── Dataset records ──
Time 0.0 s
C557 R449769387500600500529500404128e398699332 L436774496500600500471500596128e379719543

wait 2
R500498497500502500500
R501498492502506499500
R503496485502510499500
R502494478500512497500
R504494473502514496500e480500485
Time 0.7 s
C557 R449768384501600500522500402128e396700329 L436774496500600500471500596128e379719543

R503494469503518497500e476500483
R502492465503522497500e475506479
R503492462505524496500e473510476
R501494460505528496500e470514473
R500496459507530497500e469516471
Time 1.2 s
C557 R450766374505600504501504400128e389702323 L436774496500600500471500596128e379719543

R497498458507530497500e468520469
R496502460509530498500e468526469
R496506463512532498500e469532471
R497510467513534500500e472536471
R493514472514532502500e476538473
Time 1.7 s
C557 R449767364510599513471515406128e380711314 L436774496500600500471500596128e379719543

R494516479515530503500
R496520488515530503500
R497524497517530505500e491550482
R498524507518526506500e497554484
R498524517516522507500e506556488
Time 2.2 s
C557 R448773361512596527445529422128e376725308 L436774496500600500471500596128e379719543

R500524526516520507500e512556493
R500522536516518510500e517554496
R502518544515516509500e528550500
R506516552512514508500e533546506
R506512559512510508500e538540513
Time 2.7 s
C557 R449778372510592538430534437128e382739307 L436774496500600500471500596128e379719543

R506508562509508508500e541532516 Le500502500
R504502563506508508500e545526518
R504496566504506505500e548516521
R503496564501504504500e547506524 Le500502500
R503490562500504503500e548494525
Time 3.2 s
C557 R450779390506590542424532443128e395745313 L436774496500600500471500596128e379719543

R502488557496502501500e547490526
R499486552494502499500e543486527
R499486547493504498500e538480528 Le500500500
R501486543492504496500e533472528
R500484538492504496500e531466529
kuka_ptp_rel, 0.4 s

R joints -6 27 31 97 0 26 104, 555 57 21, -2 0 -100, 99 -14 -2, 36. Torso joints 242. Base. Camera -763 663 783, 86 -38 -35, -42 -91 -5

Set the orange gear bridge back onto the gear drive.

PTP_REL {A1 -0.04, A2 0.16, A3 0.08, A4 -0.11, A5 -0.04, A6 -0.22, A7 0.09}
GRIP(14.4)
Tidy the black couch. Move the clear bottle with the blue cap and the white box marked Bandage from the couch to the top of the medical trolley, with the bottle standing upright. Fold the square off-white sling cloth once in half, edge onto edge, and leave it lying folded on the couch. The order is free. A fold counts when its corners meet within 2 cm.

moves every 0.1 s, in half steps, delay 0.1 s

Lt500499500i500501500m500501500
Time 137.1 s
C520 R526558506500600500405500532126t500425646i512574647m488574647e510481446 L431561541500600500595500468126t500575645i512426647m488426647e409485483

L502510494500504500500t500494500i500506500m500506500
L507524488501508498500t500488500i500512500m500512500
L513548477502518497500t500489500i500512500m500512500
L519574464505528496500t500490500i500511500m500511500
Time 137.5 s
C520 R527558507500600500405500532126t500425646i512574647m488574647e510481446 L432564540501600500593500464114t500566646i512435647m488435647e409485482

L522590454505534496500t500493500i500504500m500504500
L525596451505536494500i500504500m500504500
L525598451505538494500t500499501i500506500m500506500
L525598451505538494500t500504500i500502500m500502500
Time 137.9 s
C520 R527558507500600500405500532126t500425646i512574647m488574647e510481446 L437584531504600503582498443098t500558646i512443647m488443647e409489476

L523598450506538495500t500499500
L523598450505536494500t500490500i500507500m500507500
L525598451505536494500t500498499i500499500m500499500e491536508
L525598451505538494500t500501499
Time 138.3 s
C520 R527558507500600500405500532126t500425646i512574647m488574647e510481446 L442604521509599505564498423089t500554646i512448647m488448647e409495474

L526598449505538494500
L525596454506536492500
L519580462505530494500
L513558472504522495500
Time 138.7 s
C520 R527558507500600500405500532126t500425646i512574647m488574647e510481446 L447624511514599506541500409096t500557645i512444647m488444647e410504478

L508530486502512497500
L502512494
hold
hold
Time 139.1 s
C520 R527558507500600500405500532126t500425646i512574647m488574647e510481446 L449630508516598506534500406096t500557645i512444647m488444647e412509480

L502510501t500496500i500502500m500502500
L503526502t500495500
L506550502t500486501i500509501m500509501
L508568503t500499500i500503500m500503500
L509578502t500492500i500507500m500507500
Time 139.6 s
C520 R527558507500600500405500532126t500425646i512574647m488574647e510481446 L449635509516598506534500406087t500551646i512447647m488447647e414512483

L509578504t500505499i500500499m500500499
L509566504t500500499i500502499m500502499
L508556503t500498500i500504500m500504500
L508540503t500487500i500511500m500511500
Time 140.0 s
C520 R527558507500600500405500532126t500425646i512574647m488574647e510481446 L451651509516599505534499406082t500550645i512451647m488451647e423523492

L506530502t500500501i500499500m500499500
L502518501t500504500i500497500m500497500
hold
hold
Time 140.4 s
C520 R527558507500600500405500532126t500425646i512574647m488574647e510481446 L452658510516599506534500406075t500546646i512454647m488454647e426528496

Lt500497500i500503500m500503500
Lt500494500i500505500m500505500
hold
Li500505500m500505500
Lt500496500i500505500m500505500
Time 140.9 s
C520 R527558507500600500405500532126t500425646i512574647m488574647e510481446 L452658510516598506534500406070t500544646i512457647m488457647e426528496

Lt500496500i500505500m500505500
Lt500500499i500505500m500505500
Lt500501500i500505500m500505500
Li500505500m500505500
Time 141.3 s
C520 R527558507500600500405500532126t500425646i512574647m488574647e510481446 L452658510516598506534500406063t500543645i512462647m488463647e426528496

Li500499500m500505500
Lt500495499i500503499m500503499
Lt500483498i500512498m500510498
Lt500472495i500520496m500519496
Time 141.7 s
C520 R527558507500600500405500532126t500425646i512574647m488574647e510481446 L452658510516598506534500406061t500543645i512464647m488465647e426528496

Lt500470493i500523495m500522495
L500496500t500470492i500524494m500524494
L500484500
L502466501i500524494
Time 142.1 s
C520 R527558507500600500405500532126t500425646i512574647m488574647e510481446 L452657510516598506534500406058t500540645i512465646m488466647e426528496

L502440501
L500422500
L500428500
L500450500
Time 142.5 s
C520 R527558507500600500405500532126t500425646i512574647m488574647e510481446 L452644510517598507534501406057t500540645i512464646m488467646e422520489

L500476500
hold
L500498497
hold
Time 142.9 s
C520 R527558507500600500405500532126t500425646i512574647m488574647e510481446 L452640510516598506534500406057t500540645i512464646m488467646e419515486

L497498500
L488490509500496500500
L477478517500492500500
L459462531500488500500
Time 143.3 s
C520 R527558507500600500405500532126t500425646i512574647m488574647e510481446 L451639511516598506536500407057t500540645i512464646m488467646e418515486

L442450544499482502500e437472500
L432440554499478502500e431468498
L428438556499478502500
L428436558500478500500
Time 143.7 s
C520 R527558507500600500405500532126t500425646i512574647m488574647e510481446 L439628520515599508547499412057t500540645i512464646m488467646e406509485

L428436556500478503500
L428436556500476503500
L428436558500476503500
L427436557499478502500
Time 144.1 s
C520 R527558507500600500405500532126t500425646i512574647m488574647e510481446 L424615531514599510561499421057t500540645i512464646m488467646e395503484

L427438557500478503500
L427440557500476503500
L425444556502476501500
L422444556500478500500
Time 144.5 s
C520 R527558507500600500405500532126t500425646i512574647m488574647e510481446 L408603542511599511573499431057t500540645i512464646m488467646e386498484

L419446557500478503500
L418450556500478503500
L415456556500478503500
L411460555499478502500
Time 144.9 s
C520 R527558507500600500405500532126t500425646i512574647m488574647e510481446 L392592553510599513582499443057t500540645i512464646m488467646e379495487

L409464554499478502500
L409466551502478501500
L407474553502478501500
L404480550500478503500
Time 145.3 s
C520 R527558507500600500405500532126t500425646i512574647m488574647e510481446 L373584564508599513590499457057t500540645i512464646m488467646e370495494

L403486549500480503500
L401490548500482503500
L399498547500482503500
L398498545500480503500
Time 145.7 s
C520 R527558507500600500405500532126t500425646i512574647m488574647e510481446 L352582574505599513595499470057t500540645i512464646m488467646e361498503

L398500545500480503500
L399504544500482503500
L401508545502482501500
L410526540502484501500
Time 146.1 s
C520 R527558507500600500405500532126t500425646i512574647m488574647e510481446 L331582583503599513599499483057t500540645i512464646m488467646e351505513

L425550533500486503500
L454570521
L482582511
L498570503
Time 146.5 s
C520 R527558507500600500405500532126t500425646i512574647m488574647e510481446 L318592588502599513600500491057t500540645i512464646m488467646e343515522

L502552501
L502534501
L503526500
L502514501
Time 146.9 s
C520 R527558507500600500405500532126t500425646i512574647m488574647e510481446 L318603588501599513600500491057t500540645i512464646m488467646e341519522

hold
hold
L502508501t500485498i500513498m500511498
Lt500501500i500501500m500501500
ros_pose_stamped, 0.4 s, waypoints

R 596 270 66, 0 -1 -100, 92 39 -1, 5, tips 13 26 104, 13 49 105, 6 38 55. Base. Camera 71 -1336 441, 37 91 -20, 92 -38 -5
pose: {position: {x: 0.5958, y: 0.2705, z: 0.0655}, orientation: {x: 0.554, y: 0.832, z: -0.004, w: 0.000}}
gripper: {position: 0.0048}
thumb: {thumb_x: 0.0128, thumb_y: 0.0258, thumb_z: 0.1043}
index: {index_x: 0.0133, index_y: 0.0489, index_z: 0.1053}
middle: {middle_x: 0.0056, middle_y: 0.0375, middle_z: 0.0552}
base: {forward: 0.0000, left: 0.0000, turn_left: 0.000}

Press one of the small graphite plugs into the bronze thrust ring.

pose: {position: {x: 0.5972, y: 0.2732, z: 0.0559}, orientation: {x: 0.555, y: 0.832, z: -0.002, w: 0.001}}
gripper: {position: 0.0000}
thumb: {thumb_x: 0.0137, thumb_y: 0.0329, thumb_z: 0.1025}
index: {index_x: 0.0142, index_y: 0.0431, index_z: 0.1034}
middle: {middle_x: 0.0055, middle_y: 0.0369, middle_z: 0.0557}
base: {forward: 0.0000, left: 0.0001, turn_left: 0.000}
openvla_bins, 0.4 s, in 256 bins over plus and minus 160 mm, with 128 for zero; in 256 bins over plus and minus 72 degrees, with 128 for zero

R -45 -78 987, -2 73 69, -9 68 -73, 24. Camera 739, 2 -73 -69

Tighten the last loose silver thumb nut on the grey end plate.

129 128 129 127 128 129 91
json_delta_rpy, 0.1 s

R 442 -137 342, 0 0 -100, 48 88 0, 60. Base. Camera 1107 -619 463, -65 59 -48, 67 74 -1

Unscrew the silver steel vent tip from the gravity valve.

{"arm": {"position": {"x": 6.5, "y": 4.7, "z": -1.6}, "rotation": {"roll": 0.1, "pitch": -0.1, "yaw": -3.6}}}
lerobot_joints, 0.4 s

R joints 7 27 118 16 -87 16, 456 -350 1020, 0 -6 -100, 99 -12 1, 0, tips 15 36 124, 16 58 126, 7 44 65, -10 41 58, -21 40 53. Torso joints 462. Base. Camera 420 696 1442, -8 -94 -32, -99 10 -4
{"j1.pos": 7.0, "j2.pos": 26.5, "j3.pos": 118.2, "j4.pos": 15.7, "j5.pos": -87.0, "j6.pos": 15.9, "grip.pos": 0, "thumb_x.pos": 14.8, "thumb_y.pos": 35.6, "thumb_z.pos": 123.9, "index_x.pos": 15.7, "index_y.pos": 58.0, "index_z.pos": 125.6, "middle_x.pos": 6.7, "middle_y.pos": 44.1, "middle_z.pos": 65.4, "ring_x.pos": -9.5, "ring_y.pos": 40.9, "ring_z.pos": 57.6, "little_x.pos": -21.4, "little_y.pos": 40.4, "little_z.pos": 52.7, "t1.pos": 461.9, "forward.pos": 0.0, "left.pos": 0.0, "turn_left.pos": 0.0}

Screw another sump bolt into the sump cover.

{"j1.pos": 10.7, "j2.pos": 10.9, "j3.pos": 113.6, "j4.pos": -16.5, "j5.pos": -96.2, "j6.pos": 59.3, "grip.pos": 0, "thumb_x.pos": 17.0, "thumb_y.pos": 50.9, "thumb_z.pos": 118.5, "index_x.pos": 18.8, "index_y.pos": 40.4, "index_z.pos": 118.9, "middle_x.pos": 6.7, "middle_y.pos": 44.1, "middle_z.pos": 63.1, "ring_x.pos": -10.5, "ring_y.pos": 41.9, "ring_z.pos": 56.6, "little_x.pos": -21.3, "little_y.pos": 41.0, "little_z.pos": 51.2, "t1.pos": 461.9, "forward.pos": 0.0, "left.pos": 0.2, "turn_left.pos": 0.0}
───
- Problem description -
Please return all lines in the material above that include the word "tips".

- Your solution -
R 596 270 66, 0 -1 -100, 92 39 -1, 5, tips 13 26 104, 13 49 105, 6 38 55. Base. Camera 71 -1336 441, 37 91 -20, 92 -38 -5
R joints 7 27 118 16 -87 16, 456 -350 1020, 0 -6 -100, 99 -12 1, 0, tips 15 36 124, 16 58 126, 7 44 65, -10 41 58, -21 40 53. Torso joints 462. Base. Camera 420 696 1442, -8 -94 -32, -99 10 -4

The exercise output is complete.